A vacina Covid-19 desenvolvida pela Universidade de Oxford mostrou resultados tentadores até agora. Richard Fisher descreve como é ser um dos voluntários nos ensaios clínicos.

 

Veículo: Bbc.com

Data de publicação: 22/07/2020

Autorx: Richard Fisher

Título original: Coronavirus: What I learnt in Oxford’s vaccine trial

The Covid-19 vaccine developed by Oxford University has shown tantalising results so far. Richard Fisher describes what it’s like to be one of the volunteers in the clinical trials.

Traduzido por/Translated by: Hannah Hebron

 

Estou sentado em uma recepção de hospital e minha respiração está embaçando meus óculos. Minutos atrás, eu estava correndo por ruas úmidas, atrasado para o meu compromisso. Enquanto médicos e enfermeiras passam a caminho do trabalho, estou ciente de que não pareço muito bem.


A última vez que estive no Hospital St George em Tooting, sul de Londres, foi para o nascimento da minha filha. Parece muito diferente hoje. Posso sentir o cheiro da água sanitária usada para limpar o chão através da minha máscara facial, e o assento adjacente está lacrado, deixando claro que ninguém pode sentar ao meu lado.

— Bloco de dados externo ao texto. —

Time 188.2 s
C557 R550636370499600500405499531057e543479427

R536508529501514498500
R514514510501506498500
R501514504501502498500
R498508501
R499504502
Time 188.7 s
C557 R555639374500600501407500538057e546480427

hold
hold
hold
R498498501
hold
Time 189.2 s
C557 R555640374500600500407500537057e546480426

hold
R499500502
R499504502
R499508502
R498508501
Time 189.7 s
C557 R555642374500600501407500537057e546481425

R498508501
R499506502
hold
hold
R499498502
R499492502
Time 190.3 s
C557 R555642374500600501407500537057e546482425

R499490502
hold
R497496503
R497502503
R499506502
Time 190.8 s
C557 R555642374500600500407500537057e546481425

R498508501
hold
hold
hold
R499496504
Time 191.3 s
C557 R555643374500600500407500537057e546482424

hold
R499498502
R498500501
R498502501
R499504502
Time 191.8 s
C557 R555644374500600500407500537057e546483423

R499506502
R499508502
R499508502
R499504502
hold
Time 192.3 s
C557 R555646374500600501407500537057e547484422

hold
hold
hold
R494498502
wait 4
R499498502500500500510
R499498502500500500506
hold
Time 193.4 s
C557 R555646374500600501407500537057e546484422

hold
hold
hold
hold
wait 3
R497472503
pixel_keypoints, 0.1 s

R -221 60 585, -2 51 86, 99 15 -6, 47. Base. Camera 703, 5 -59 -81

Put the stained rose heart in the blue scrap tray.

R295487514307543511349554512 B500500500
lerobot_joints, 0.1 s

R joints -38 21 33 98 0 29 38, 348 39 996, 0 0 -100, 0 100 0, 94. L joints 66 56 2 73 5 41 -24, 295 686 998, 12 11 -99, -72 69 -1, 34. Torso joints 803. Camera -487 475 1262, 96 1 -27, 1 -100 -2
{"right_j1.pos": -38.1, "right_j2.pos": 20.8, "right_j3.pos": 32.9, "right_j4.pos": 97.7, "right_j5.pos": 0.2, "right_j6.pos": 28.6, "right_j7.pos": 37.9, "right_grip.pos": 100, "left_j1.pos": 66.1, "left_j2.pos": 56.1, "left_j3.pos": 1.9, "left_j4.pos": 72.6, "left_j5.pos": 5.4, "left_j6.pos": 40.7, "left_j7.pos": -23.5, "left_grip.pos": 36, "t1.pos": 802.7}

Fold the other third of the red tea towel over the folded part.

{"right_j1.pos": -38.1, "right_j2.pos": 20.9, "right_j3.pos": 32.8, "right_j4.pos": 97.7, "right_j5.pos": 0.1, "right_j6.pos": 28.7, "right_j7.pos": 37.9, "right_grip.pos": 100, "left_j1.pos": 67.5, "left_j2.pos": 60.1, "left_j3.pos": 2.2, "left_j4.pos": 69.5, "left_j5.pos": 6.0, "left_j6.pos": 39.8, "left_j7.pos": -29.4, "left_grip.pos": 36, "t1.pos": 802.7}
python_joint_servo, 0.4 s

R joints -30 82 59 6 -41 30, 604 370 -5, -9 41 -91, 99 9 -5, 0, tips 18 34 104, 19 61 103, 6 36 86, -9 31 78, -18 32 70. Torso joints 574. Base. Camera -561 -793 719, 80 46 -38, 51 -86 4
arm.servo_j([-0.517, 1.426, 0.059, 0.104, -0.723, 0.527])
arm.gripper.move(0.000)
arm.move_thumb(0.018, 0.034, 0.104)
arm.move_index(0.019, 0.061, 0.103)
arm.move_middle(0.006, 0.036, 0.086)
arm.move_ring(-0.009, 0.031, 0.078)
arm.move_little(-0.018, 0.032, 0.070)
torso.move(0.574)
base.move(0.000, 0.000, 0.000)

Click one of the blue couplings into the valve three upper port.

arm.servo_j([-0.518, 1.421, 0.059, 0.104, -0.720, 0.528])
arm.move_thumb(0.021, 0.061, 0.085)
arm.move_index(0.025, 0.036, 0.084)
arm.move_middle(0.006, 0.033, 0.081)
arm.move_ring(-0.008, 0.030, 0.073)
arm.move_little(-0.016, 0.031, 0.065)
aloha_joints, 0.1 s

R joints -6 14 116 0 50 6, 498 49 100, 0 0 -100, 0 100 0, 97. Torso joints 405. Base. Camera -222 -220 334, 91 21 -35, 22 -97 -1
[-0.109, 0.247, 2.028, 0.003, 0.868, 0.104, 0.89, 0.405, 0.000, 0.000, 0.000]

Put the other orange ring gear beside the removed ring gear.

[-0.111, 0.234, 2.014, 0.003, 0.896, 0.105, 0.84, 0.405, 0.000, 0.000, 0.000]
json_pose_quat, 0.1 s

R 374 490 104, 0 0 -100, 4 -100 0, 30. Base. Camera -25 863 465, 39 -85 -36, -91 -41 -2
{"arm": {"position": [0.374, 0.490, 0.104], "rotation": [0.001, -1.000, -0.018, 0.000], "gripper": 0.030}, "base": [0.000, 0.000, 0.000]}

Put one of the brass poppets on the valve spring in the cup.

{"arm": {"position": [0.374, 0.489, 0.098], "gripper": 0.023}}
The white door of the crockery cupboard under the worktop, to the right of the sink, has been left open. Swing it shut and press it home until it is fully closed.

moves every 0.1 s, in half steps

Dois membros da equipe do hospital com uniformes e máscaras se aproximam, um deles segurando uma placa que diz “teste de vacina”, como um motorista de táxi esperando no portão de desembarque do aeroporto.


O sinal é para mim. Eu os sigo em uma procissão lenta, dois metros atrás, enquanto o par compartilha fofocas das enfermarias.


Estou no St George's para uma triagem inicial como voluntário no estudo da Universidade de Oxford para testar a vacina ChAdOx1 nCoV-19. Nas próximas semanas, aprenderei como é ser participante de um dos esforços mais promissores do mundo para combater a pandemia do coronavírus. De todos os testes de vacinas em andamento em todo o mundo, o ensaio de Oxford está à frente da maioria dos demais.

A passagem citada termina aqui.